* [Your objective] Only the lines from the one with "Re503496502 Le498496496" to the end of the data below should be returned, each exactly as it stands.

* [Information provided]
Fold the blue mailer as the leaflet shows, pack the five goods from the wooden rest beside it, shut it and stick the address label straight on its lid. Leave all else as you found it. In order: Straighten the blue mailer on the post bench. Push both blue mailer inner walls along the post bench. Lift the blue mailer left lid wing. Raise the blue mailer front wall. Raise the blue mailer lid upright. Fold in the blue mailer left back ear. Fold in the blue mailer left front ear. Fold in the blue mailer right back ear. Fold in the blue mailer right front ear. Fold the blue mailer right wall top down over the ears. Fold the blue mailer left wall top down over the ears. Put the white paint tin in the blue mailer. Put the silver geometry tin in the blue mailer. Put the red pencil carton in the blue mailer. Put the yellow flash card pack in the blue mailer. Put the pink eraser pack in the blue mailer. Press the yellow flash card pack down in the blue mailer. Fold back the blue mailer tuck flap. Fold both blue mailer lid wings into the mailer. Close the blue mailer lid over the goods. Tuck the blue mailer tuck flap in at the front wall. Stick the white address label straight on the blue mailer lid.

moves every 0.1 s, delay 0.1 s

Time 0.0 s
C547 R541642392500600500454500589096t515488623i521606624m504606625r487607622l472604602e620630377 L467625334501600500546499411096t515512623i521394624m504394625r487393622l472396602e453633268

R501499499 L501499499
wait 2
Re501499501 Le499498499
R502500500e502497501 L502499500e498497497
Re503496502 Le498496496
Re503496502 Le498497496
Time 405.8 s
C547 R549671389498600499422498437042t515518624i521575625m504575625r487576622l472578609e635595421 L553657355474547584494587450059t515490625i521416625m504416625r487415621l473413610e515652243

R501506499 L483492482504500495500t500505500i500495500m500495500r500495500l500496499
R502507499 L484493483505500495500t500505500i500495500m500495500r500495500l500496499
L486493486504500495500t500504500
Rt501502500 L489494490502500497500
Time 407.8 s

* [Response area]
Re503496502 Le498496496
Re503496502 Le498497496
Time 405.8 s
C547 R549671389498600499422498437042t515518624i521575625m504575625r487576622l472578609e635595421 L553657355474547584494587450059t515490625i521416625m504416625r487415621l473413610e515652243

R501506499 L483492482504500495500t500505500i500495500m500495500r500495500l500496499
R502507499 L484493483505500495500t500505500i500495500m500495500r500495500l500496499
L486493486504500495500t500504500
Rt501502500 L489494490502500497500
Time 407.8 s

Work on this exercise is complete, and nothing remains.